Loess decomposition is intended to smooth the series by applying averages to the data so that it collapses into components, e.g. the trend or seasonal, that are interesting for the analysis of the data. But this methology is not intended to do a formal test for the presence of seasonality.

Despite in your example stl returns a smoothed pattern of seasonal periodicity, this pattern is not relevant to explain the dynamics of the series. In order to see it, compare the variance of each componente with respect to the variance of the original series.

set.seed(123)
x <- ts(rnorm(144, sd=1), frequency=12)
a <- stl(x, s.window="periodic")
apply(a$time.series, 2, var) / var(x)
#   seasonal      trend  remainder 
# 0.07080362 0.07487838 0.81647852 

We can see that it is the remaider what explains most of the variance in the data (as we could expect for a white noise process).
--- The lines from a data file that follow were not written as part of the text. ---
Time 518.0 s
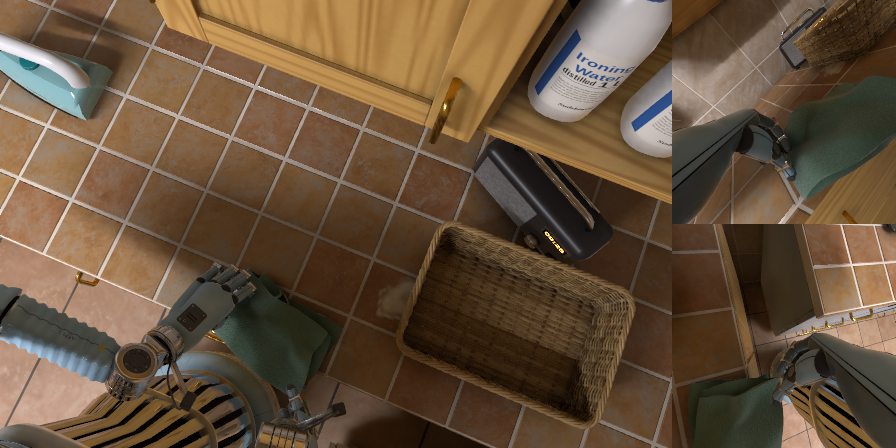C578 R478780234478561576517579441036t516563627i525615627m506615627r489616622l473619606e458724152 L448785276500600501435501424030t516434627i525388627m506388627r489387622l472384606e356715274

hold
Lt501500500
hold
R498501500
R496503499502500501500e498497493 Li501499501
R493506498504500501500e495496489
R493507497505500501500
If we take a series with seasonality, the variance of the seasonal component relative to the variance of the series is much relevant (although we don't have a straightforward way to test it since Loess is a not parametric).
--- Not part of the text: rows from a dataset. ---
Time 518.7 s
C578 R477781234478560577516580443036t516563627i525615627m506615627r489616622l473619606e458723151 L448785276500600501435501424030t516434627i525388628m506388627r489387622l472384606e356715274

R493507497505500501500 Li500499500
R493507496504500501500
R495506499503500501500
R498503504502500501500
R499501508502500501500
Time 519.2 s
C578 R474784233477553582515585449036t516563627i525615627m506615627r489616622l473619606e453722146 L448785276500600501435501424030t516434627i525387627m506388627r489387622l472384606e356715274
y <- diff(log(AirPassengers))
b <- stl(y, s.window="periodic")
apply(b$time.series, 2, var) / var(y)
#    seasonal       trend   remainder 
# 0.875463620 0.001959407 0.117832537 

The relative variances indicate that seasonality is the main component explaining the dynamics of the series.


A careless look at the plot from stl can be deceptive. The nice pattern returned by stl may make us think that a relevant seasonal pattern can be identified in the data, but a closer look may reveal that it's no actually the case. If the purpose is to decide on the presence of seasonality, Loess decomposition can be useful as a preliminary view but it should be complemented by other tools.